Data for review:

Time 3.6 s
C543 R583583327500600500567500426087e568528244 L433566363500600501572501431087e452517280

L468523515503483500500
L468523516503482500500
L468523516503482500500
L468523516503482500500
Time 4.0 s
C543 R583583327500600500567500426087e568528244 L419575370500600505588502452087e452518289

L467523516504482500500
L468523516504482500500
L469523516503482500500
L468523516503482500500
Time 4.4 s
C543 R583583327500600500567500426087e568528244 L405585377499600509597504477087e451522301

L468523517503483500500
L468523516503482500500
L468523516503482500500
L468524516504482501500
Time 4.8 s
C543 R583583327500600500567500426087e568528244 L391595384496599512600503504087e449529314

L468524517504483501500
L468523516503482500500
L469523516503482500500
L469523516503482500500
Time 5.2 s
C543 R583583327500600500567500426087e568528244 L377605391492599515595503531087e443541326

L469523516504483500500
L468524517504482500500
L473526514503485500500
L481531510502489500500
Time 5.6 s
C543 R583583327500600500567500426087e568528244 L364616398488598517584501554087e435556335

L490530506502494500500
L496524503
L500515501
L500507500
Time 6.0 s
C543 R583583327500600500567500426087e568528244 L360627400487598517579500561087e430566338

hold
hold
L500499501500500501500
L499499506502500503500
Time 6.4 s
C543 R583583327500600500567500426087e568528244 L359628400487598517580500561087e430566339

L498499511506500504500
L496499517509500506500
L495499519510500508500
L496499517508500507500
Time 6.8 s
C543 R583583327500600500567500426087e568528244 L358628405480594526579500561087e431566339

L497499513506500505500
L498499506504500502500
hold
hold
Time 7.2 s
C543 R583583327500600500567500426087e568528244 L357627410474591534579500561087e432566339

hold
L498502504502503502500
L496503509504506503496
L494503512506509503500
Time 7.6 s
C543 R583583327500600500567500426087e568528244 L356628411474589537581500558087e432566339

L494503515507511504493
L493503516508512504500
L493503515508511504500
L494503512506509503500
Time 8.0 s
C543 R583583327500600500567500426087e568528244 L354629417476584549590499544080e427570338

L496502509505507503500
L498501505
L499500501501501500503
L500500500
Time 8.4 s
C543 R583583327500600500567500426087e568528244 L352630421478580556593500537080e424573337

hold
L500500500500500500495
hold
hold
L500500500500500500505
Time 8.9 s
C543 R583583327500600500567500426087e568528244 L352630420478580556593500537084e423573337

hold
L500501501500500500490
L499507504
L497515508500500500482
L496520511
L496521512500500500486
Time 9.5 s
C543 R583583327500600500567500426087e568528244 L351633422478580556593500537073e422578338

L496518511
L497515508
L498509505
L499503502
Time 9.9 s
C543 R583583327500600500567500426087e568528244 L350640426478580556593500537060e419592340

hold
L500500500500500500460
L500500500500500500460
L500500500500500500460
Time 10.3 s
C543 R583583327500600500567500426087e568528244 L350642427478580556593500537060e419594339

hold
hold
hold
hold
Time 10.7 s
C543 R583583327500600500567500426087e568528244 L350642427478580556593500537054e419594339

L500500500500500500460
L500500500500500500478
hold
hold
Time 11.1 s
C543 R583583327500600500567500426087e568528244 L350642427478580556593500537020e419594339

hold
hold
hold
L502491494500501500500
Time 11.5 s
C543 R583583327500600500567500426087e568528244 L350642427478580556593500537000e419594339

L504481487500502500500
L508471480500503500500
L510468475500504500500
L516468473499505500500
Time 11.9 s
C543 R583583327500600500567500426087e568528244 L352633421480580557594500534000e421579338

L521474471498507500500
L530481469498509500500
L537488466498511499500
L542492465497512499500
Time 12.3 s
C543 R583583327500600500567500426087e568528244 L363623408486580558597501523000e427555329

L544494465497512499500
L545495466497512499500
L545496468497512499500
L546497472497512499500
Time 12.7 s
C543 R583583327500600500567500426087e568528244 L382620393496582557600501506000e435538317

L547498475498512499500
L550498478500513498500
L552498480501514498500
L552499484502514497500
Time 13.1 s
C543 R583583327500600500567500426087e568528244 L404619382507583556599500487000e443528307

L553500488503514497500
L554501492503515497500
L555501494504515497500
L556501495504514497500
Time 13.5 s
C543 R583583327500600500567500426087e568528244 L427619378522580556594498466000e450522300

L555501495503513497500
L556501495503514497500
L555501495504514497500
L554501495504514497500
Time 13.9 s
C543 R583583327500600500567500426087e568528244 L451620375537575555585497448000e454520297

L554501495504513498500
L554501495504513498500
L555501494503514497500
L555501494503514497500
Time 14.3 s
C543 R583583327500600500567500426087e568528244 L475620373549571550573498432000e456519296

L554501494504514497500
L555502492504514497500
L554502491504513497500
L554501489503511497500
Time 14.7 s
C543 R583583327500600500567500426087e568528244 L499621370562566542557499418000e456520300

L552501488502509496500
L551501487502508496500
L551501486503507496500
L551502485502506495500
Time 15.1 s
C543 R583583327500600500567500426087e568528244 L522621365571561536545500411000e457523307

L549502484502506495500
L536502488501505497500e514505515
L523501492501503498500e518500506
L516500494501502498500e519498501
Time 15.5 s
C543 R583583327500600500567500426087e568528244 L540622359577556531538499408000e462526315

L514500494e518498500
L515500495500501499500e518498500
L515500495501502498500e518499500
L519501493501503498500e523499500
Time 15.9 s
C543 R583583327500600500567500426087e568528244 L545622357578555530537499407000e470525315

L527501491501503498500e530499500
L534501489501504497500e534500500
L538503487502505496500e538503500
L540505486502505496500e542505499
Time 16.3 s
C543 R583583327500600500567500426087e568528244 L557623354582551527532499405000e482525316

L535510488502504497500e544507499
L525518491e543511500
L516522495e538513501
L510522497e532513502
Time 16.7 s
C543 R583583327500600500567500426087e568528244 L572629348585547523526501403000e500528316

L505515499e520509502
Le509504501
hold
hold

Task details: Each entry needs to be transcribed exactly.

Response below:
Time 3.6 s
C543 R583583327500600500567500426087e568528244 L433566363500600501572501431087e452517280

L468523515503483500500
L468523516503482500500
L468523516503482500500
L468523516503482500500
Time 4.0 s
C543 R583583327500600500567500426087e568528244 L419575370500600505588502452087e452518289

L467523516504482500500
L468523516504482500500
L469523516503482500500
L468523516503482500500
Time 4.4 s
C543 R583583327500600500567500426087e568528244 L405585377499600509597504477087e451522301

L468523517503483500500
L468523516503482500500
L468523516503482500500
L468524516504482501500
Time 4.8 s
C543 R583583327500600500567500426087e568528244 L391595384496599512600503504087e449529314

L468524517504483501500
L468523516503482500500
L469523516503482500500
L469523516503482500500
Time 5.2 s
C543 R583583327500600500567500426087e568528244 L377605391492599515595503531087e443541326

L469523516504483500500
L468524517504482500500
L473526514503485500500
L481531510502489500500
Time 5.6 s
C543 R583583327500600500567500426087e568528244 L364616398488598517584501554087e435556335

L490530506502494500500
L496524503
L500515501
L500507500
Time 6.0 s
C543 R583583327500600500567500426087e568528244 L360627400487598517579500561087e430566338

hold
hold
L500499501500500501500
L499499506502500503500
Time 6.4 s
C543 R583583327500600500567500426087e568528244 L359628400487598517580500561087e430566339

L498499511506500504500
L496499517509500506500
L495499519510500508500
L496499517508500507500
Time 6.8 s
C543 R583583327500600500567500426087e568528244 L358628405480594526579500561087e431566339

L497499513506500505500
L498499506504500502500
hold
hold
Time 7.2 s
C543 R583583327500600500567500426087e568528244 L357627410474591534579500561087e432566339

hold
L498502504502503502500
L496503509504506503496
L494503512506509503500
Time 7.6 s
C543 R583583327500600500567500426087e568528244 L356628411474589537581500558087e432566339

L494503515507511504493
L493503516508512504500
L493503515508511504500
L494503512506509503500
Time 8.0 s
C543 R583583327500600500567500426087e568528244 L354629417476584549590499544080e427570338

L496502509505507503500
L498501505
L499500501501501500503
L500500500
Time 8.4 s
C543 R583583327500600500567500426087e568528244 L352630421478580556593500537080e424573337

hold
L500500500500500500495
hold
hold
L500500500500500500505
Time 8.9 s
C543 R583583327500600500567500426087e568528244 L352630420478580556593500537084e423573337

hold
L500501501500500500490
L499507504
L497515508500500500482
L496520511
L496521512500500500486
Time 9.5 s
C543 R583583327500600500567500426087e568528244 L351633422478580556593500537073e422578338

L496518511
L497515508
L498509505
L499503502
Time 9.9 s
C543 R583583327500600500567500426087e568528244 L350640426478580556593500537060e419592340

hold
L500500500500500500460
L500500500500500500460
L500500500500500500460
Time 10.3 s
C543 R583583327500600500567500426087e568528244 L350642427478580556593500537060e419594339

hold
hold
hold
hold
Time 10.7 s
C543 R583583327500600500567500426087e568528244 L350642427478580556593500537054e419594339

L500500500500500500460
L500500500500500500478
hold
hold
Time 11.1 s
C543 R583583327500600500567500426087e568528244 L350642427478580556593500537020e419594339

hold
hold
hold
L502491494500501500500
Time 11.5 s
C543 R583583327500600500567500426087e568528244 L350642427478580556593500537000e419594339

L504481487500502500500
L508471480500503500500
L510468475500504500500
L516468473499505500500
Time 11.9 s
C543 R583583327500600500567500426087e568528244 L352633421480580557594500534000e421579338

L521474471498507500500
L530481469498509500500
L537488466498511499500
L542492465497512499500
Time 12.3 s
C543 R583583327500600500567500426087e568528244 L363623408486580558597501523000e427555329

L544494465497512499500
L545495466497512499500
L545496468497512499500
L546497472497512499500
Time 12.7 s
C543 R583583327500600500567500426087e568528244 L382620393496582557600501506000e435538317

L547498475498512499500
L550498478500513498500
L552498480501514498500
L552499484502514497500
Time 13.1 s
C543 R583583327500600500567500426087e568528244 L404619382507583556599500487000e443528307

L553500488503514497500
L554501492503515497500
L555501494504515497500
L556501495504514497500
Time 13.5 s
C543 R583583327500600500567500426087e568528244 L427619378522580556594498466000e450522300

L555501495503513497500
L556501495503514497500
L555501495504514497500
L554501495504514497500
Time 13.9 s
C543 R583583327500600500567500426087e568528244 L451620375537575555585497448000e454520297

L554501495504513498500
L554501495504513498500
L555501494503514497500
L555501494503514497500
Time 14.3 s
C543 R583583327500600500567500426087e568528244 L475620373549571550573498432000e456519296

L554501494504514497500
L555502492504514497500
L554502491504513497500
L554501489503511497500
Time 14.7 s
C543 R583583327500600500567500426087e568528244 L499621370562566542557499418000e456520300

L552501488502509496500
L551501487502508496500
L551501486503507496500
L551502485502506495500
Time 15.1 s
C543 R583583327500600500567500426087e568528244 L522621365571561536545500411000e457523307

L549502484502506495500
L536502488501505497500e514505515
L523501492501503498500e518500506
L516500494501502498500e519498501
Time 15.5 s
C543 R583583327500600500567500426087e568528244 L540622359577556531538499408000e462526315

L514500494e518498500
L515500495500501499500e518498500
L515500495501502498500e518499500
L519501493501503498500e523499500
Time 15.9 s
C543 R583583327500600500567500426087e568528244 L545622357578555530537499407000e470525315

L527501491501503498500e530499500
L534501489501504497500e534500500
L538503487502505496500e538503500
L540505486502505496500e542505499
Time 16.3 s
C543 R583583327500600500567500426087e568528244 L557623354582551527532499405000e482525316

L535510488502504497500e544507499
L525518491e543511500
L516522495e538513501
L510522497e532513502
Time 16.7 s
C543 R583583327500600500567500426087e568528244 L572629348585547523526501403000e500528316

L505515499e520509502
Le509504501
hold
hold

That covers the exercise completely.